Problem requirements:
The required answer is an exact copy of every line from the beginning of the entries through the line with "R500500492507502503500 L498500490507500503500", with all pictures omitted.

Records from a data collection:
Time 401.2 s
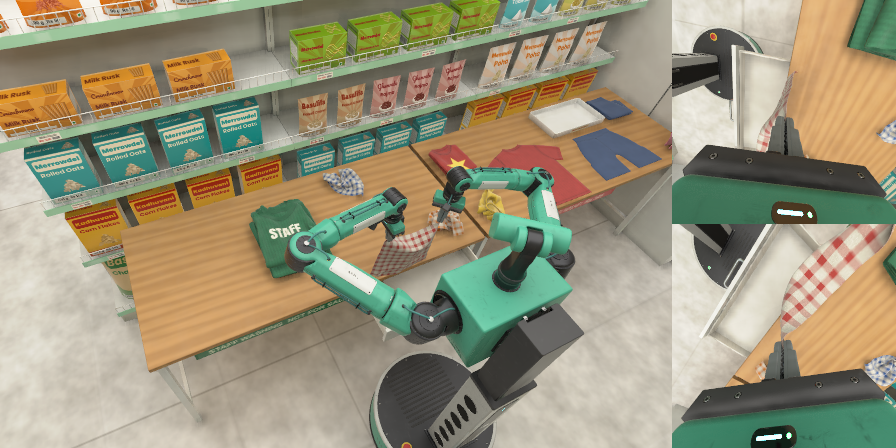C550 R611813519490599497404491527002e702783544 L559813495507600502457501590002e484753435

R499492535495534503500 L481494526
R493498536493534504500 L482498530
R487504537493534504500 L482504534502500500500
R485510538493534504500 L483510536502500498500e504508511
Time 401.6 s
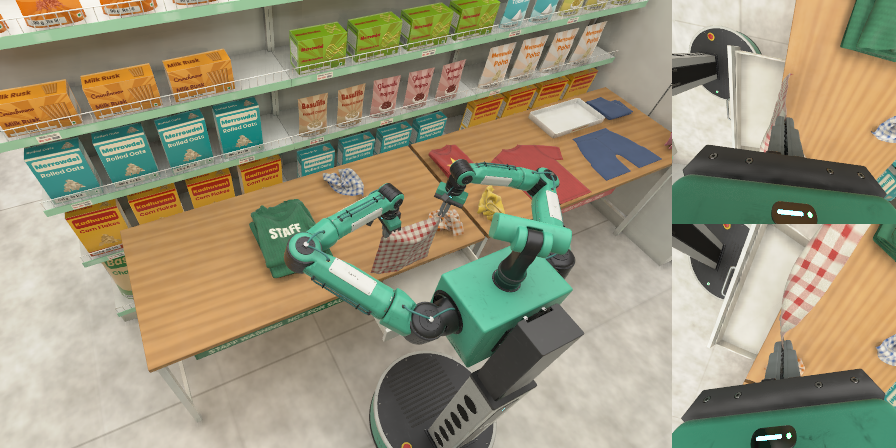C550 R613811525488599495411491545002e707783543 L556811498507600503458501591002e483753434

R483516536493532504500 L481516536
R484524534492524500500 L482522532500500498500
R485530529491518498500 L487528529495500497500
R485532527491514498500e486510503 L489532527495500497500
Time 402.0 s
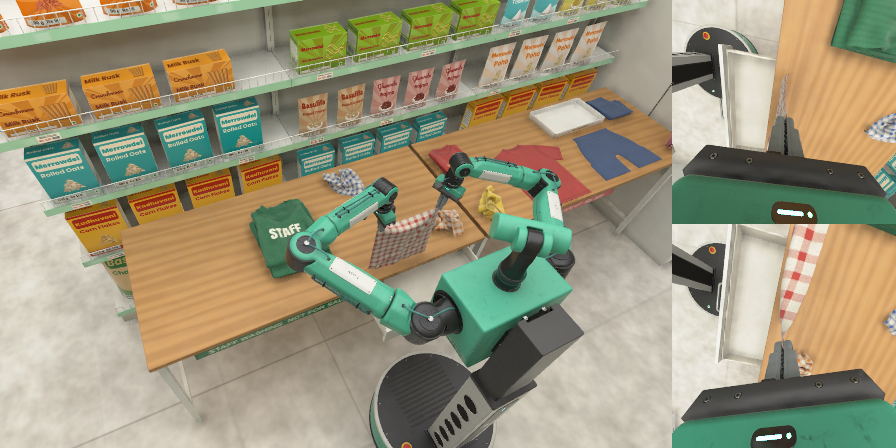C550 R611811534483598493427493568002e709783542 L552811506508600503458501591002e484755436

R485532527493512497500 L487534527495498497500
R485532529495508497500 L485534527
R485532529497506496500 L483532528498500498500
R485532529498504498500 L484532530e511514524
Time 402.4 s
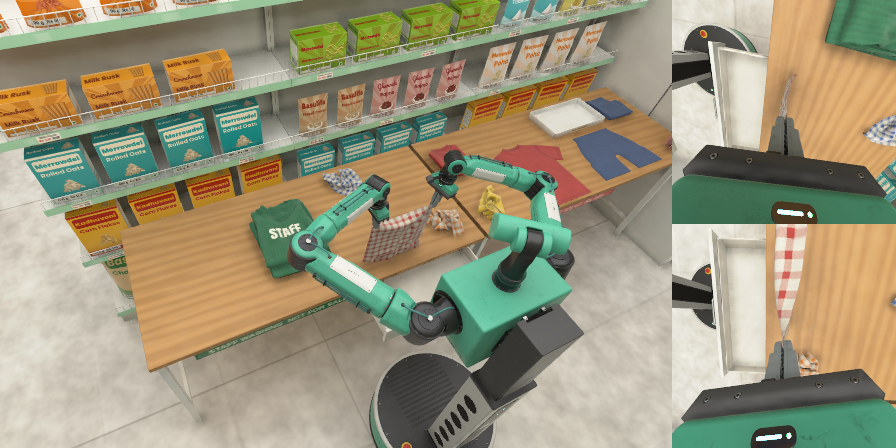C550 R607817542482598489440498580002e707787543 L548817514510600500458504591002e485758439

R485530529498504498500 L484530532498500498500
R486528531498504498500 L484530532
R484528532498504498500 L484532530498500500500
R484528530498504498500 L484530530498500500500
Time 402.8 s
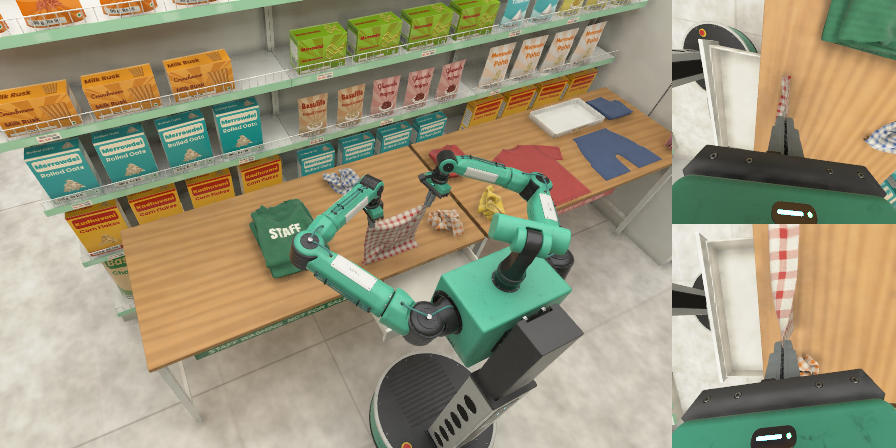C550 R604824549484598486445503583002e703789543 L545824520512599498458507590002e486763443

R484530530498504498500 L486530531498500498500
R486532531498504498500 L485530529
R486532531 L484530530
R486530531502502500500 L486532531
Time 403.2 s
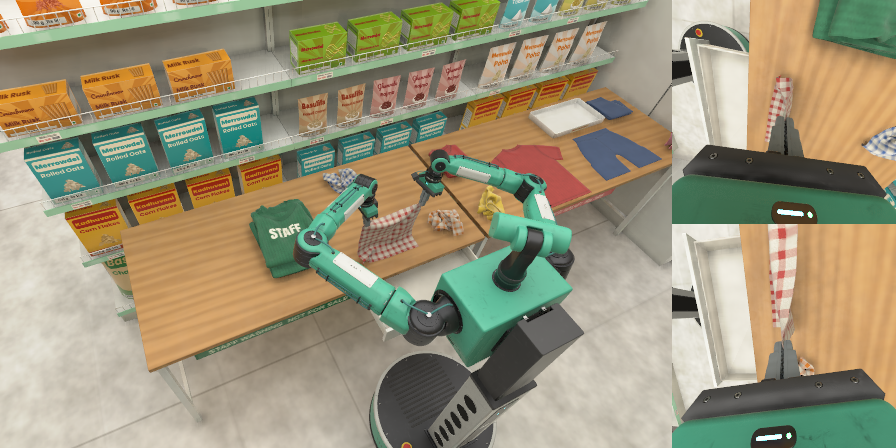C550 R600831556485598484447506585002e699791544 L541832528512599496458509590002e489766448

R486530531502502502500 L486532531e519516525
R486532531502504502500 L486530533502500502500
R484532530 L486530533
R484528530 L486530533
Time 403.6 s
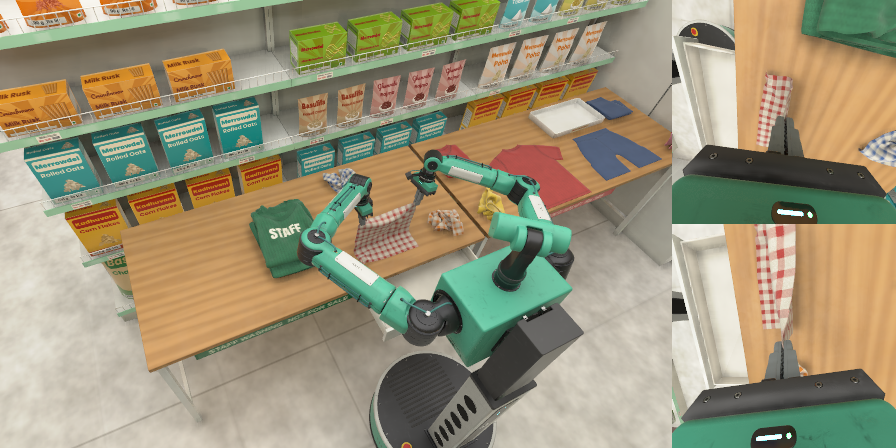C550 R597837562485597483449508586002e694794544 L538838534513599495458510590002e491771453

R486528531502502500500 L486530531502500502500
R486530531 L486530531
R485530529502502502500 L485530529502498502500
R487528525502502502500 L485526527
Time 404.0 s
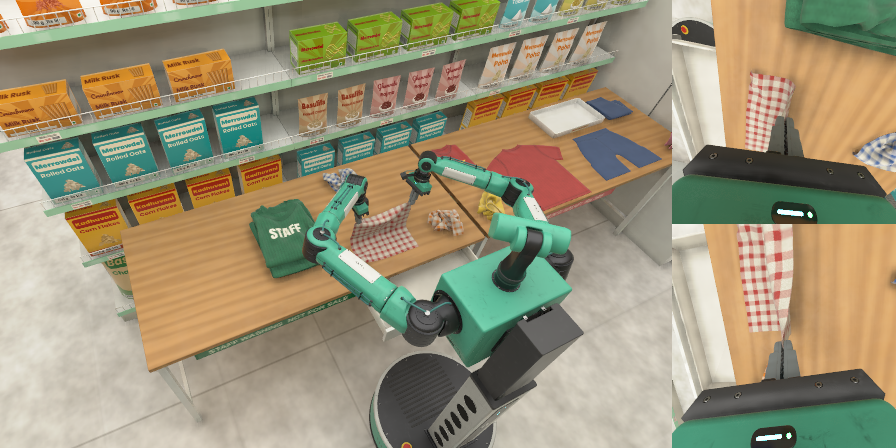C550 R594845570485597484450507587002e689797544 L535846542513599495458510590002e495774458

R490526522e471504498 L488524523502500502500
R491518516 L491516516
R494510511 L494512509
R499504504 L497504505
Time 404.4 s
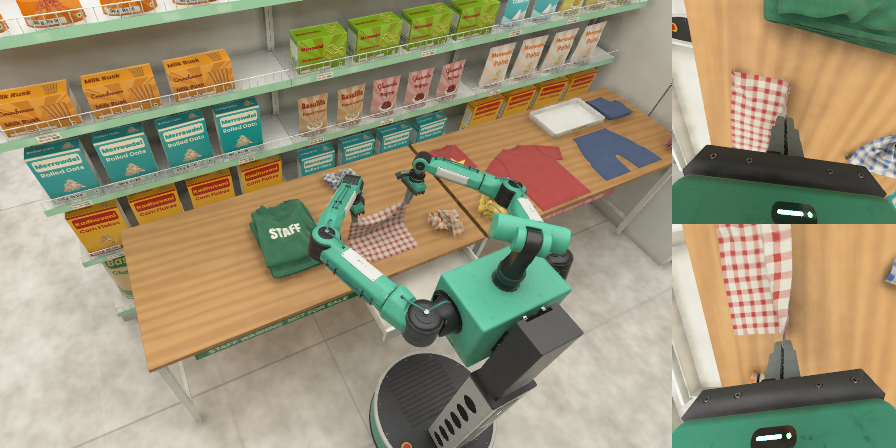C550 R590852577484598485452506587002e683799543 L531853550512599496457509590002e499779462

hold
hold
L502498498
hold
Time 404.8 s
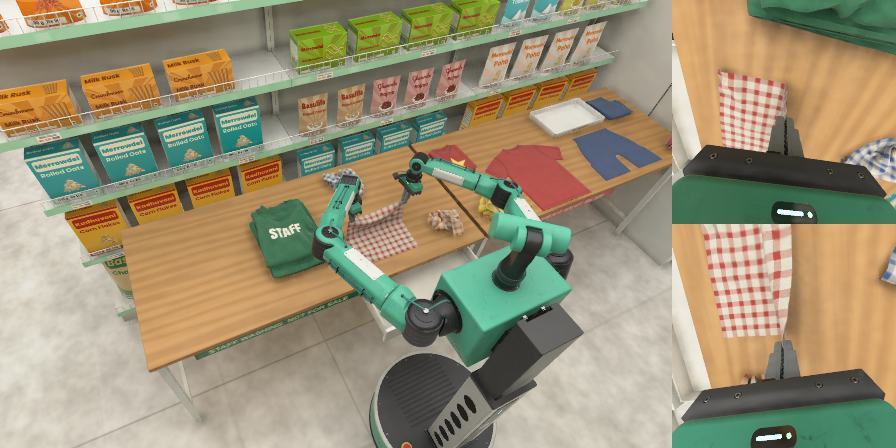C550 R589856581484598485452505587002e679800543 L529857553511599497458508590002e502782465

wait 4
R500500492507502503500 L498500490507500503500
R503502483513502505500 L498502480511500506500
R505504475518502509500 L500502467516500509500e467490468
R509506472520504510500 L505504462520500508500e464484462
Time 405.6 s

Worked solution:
Time 401.2 s
C550 R611813519490599497404491527002e702783544 L559813495507600502457501590002e484753435

R499492535495534503500 L481494526
R493498536493534504500 L482498530
R487504537493534504500 L482504534502500500500
R485510538493534504500 L483510536502500498500e504508511
Time 401.6 s
C550 R613811525488599495411491545002e707783543 L556811498507600503458501591002e483753434

R483516536493532504500 L481516536
R484524534492524500500 L482522532500500498500
R485530529491518498500 L487528529495500497500
R485532527491514498500e486510503 L489532527495500497500
Time 402.0 s
C550 R611811534483598493427493568002e709783542 L552811506508600503458501591002e484755436

R485532527493512497500 L487534527495498497500
R485532529495508497500 L485534527
R485532529497506496500 L483532528498500498500
R485532529498504498500 L484532530e511514524
Time 402.4 s
C550 R607817542482598489440498580002e707787543 L548817514510600500458504591002e485758439

R485530529498504498500 L484530532498500498500
R486528531498504498500 L484530532
R484528532498504498500 L484532530498500500500
R484528530498504498500 L484530530498500500500
Time 402.8 s
C550 R604824549484598486445503583002e703789543 L545824520512599498458507590002e486763443

R484530530498504498500 L486530531498500498500
R486532531498504498500 L485530529
R486532531 L484530530
R486530531502502500500 L486532531
Time 403.2 s
C550 R600831556485598484447506585002e699791544 L541832528512599496458509590002e489766448

R486530531502502502500 L486532531e519516525
R486532531502504502500 L486530533502500502500
R484532530 L486530533
R484528530 L486530533
Time 403.6 s
C550 R597837562485597483449508586002e694794544 L538838534513599495458510590002e491771453

R486528531502502500500 L486530531502500502500
R486530531 L486530531
R485530529502502502500 L485530529502498502500
R487528525502502502500 L485526527
Time 404.0 s
C550 R594845570485597484450507587002e689797544 L535846542513599495458510590002e495774458

R490526522e471504498 L488524523502500502500
R491518516 L491516516
R494510511 L494512509
R499504504 L497504505
Time 404.4 s
C550 R590852577484598485452506587002e683799543 L531853550512599496457509590002e499779462

hold
hold
L502498498
hold
Time 404.8 s
C550 R589856581484598485452505587002e679800543 L529857553511599497458508590002e502782465

wait 4
R500500492507502503500 L498500490507500503500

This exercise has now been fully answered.